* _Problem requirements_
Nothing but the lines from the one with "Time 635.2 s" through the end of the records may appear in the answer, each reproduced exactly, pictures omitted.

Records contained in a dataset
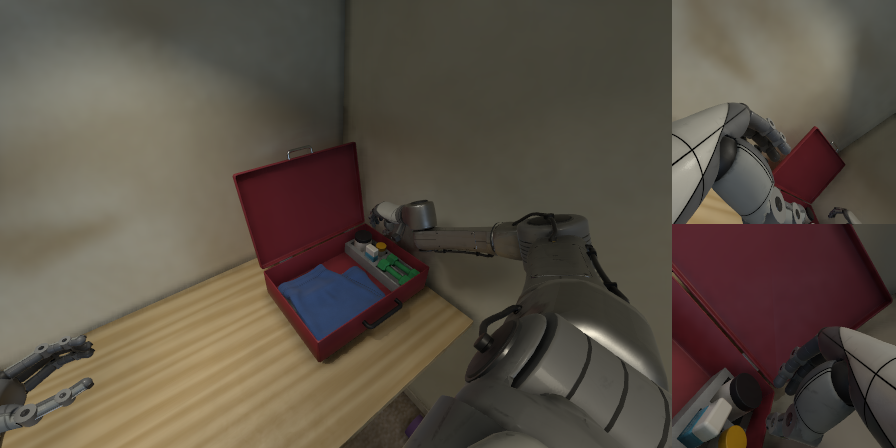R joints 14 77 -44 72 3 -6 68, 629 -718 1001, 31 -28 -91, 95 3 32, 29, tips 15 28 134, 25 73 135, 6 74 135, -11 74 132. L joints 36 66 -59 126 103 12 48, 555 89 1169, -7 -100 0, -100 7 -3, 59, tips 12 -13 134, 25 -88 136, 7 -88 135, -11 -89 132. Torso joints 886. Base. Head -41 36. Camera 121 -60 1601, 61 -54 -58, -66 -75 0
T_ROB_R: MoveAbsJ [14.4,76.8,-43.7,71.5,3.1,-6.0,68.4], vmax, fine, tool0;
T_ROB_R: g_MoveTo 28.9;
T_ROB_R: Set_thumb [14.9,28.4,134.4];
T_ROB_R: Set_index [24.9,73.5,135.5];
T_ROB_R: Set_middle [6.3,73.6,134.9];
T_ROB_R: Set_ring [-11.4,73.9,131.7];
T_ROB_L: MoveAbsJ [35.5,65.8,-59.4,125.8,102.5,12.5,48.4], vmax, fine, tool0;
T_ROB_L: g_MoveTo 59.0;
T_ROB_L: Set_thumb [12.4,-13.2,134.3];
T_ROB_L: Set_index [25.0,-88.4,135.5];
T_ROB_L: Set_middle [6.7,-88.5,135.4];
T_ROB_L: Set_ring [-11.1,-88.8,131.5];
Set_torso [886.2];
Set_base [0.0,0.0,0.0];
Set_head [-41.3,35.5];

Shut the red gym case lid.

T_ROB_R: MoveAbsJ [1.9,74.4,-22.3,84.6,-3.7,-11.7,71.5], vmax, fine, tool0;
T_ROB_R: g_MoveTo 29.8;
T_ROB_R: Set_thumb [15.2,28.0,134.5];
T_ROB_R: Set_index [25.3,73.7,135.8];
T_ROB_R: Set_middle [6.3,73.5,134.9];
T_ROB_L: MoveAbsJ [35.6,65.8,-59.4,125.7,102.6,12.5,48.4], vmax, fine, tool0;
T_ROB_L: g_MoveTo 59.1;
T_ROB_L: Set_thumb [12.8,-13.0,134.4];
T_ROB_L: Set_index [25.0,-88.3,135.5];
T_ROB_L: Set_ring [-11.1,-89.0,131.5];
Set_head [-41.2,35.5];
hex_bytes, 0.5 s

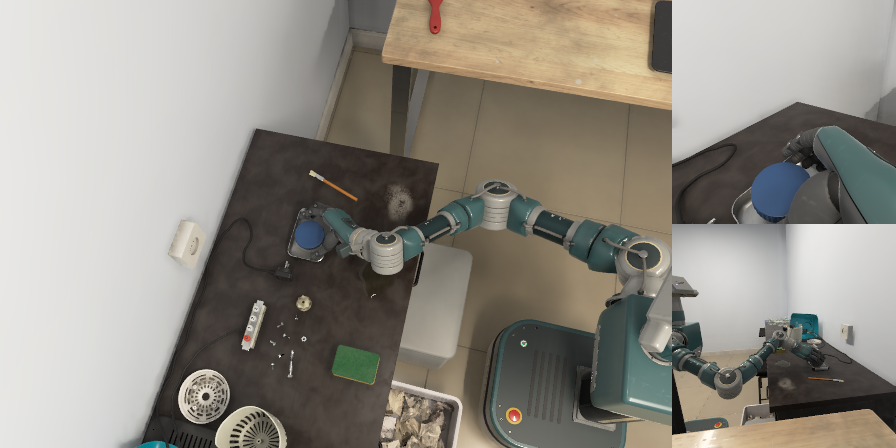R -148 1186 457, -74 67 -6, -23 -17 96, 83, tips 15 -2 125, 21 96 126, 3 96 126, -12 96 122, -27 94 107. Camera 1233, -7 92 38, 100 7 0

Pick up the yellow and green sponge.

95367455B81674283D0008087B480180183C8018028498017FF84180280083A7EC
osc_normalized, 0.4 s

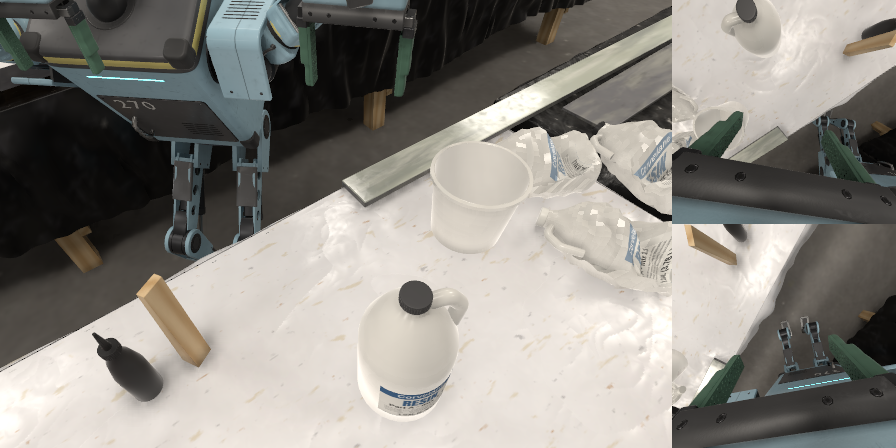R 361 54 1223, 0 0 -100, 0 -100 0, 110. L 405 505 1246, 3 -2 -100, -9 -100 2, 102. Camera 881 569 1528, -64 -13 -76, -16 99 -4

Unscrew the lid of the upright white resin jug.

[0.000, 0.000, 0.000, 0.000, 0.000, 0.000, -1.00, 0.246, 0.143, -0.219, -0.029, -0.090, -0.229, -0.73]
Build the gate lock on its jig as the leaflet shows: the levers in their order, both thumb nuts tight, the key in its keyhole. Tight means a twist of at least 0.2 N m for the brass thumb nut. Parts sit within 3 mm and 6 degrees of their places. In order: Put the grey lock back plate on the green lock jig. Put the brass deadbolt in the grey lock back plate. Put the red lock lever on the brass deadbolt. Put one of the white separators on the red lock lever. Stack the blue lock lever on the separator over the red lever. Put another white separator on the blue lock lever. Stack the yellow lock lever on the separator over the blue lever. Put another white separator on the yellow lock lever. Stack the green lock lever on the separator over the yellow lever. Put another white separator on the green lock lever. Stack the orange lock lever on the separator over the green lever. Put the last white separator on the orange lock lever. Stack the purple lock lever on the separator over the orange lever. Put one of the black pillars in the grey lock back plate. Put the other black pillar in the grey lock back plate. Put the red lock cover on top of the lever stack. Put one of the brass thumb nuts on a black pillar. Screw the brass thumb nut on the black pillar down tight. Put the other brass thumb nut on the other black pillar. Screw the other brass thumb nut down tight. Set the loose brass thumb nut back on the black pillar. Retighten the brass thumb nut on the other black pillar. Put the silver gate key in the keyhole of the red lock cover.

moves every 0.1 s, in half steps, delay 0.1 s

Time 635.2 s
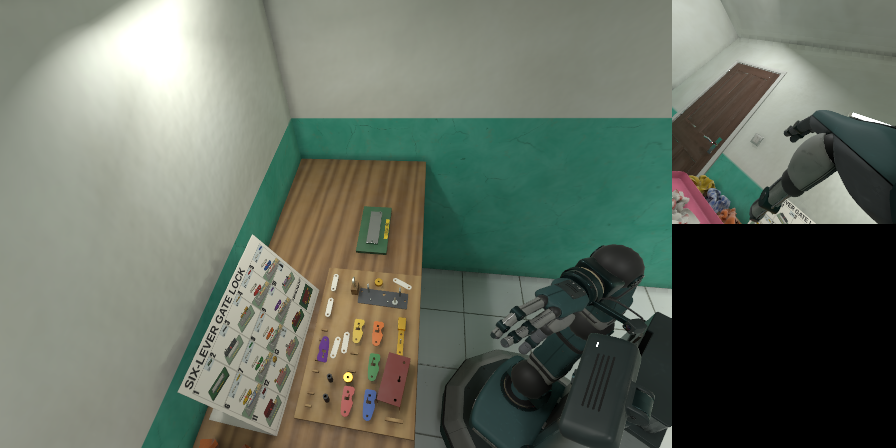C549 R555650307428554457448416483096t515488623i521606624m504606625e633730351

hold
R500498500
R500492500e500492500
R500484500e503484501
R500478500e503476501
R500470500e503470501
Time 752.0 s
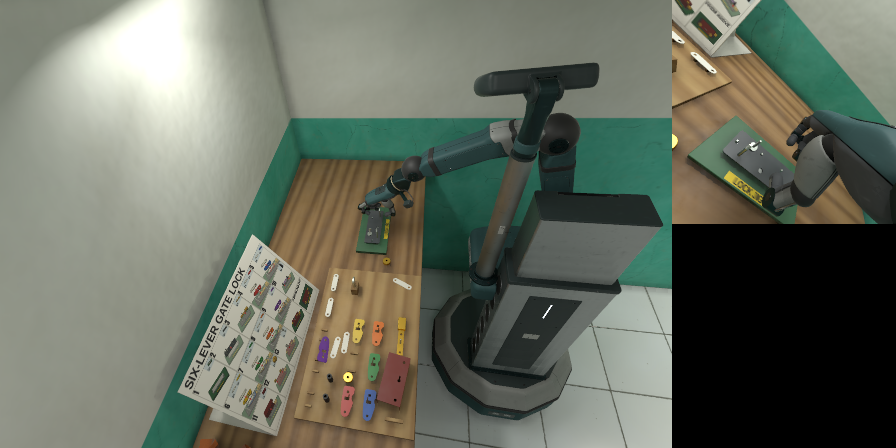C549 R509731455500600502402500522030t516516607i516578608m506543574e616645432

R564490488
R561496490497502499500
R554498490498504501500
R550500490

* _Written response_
Time 635.2 s
C549 R555650307428554457448416483096t515488623i521606624m504606625e633730351

hold
R500498500
R500492500e500492500
R500484500e503484501
R500478500e503476501
R500470500e503470501
Time 752.0 s
C549 R509731455500600502402500522030t516516607i516578608m506543574e616645432

R564490488
R561496490497502499500
R554498490498504501500
R550500490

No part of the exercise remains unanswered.